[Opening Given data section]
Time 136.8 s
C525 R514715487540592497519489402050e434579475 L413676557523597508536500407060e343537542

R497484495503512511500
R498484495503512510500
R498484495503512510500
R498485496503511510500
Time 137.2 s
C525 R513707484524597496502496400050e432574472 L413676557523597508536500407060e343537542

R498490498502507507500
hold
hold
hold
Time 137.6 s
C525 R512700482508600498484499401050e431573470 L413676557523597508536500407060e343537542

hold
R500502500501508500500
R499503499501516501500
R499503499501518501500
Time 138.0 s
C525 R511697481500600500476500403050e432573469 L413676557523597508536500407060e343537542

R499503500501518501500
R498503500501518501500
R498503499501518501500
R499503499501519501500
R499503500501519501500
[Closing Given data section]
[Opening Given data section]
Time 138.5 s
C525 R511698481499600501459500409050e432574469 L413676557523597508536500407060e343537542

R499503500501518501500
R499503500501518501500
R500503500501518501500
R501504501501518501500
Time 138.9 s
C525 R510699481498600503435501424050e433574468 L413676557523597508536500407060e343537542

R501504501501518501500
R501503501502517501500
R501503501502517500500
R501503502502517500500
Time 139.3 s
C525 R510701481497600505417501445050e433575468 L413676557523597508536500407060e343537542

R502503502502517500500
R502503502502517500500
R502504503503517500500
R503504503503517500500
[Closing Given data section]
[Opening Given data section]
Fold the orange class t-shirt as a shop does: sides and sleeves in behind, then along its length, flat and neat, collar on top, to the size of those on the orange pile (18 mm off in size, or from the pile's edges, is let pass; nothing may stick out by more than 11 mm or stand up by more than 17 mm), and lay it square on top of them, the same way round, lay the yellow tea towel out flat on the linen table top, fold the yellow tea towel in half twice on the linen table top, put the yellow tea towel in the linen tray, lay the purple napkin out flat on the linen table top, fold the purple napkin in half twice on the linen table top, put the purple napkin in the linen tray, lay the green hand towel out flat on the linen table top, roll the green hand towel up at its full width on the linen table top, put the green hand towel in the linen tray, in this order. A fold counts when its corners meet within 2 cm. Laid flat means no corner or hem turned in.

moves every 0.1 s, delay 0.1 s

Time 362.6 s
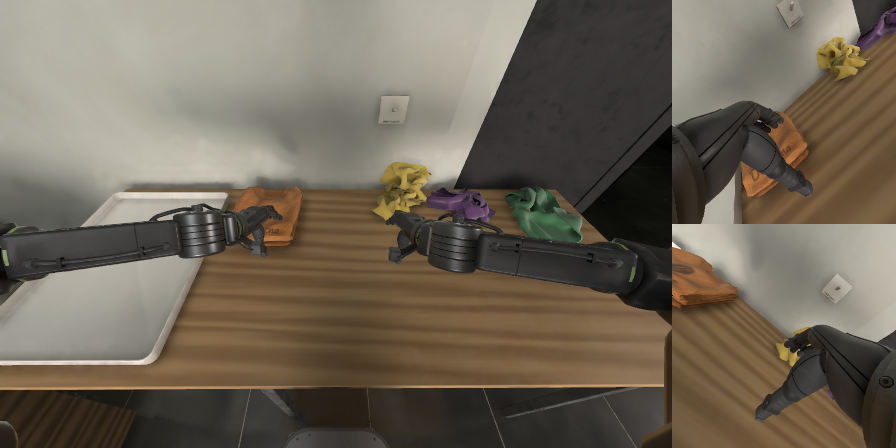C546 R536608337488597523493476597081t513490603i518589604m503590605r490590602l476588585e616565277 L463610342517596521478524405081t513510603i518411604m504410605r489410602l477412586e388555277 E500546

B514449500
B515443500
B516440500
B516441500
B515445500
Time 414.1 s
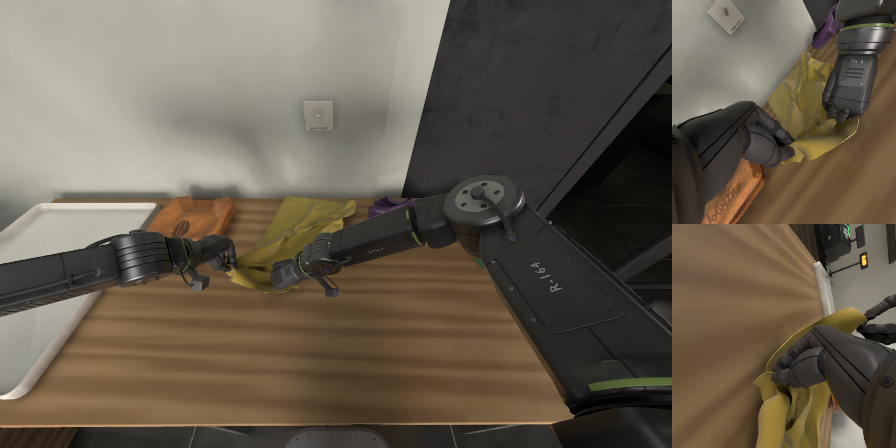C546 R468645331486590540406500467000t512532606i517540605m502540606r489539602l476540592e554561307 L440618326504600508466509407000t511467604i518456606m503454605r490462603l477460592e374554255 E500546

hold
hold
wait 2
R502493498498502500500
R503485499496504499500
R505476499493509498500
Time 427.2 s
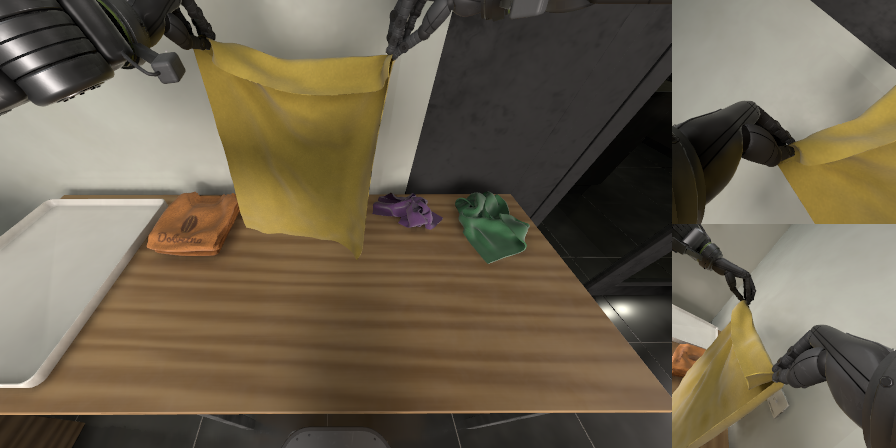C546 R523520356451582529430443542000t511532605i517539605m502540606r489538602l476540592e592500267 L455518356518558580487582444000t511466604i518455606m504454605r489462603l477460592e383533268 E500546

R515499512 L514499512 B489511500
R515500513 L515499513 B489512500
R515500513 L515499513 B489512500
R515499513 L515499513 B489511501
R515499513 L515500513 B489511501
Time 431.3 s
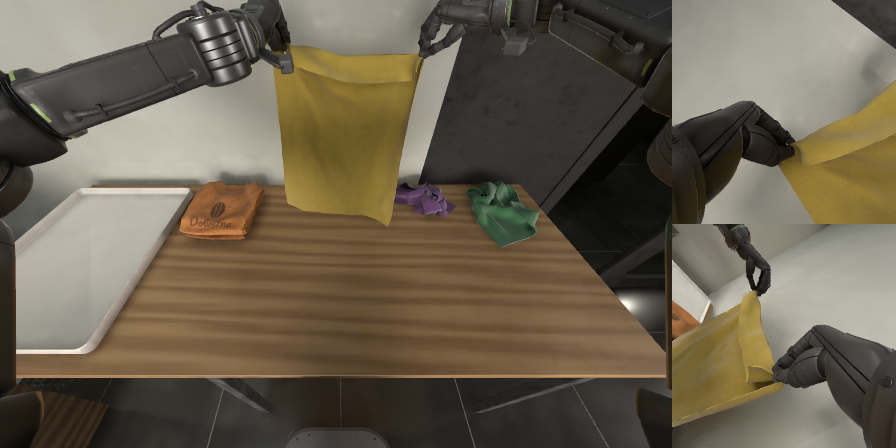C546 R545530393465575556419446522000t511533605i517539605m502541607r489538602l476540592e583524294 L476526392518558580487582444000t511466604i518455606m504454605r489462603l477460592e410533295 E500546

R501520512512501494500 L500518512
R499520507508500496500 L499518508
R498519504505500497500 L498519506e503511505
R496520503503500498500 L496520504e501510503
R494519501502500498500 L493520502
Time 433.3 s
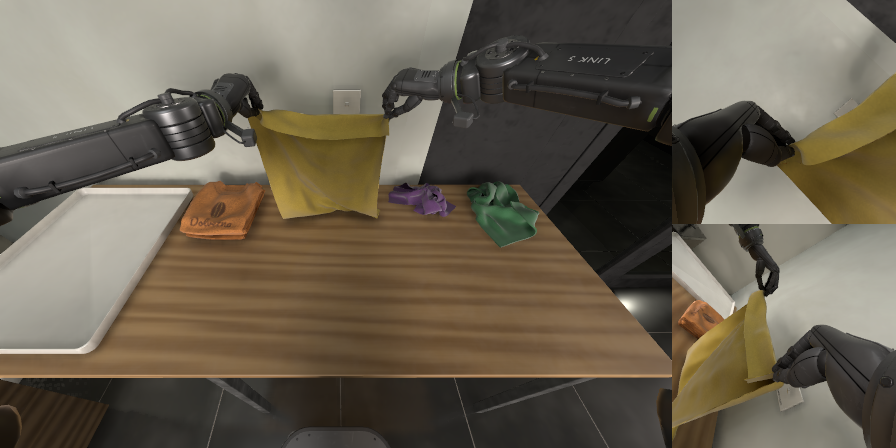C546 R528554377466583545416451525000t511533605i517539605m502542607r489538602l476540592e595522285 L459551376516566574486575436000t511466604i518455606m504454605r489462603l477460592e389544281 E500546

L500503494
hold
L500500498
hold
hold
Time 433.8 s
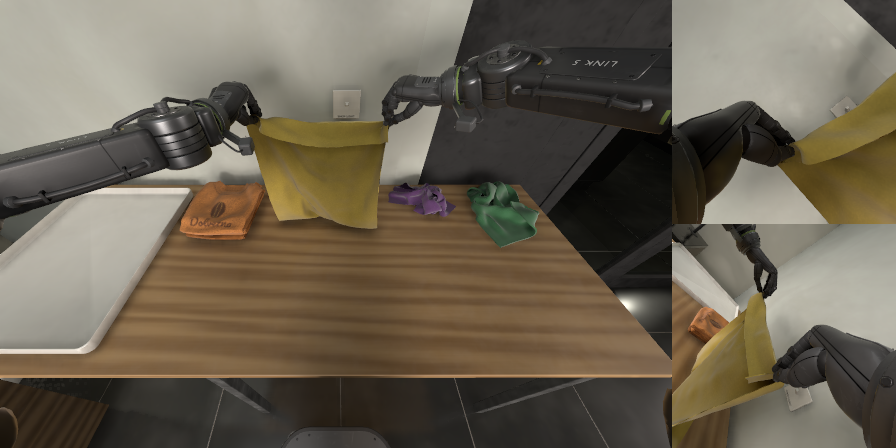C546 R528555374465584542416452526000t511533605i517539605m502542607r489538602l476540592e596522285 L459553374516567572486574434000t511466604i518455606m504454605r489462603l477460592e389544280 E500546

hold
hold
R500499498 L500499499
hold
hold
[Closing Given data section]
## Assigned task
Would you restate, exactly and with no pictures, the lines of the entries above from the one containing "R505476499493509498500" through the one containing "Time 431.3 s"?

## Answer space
R505476499493509498500
Time 427.2 s
C546 R523520356451582529430443542000t511532605i517539605m502540606r489538602l476540592e592500267 L455518356518558580487582444000t511466604i518455606m504454605r489462603l477460592e383533268 E500546

R515499512 L514499512 B489511500
R515500513 L515499513 B489512500
R515500513 L515499513 B489512500
R515499513 L515499513 B489511501
R515499513 L515500513 B489511501
Time 431.3 s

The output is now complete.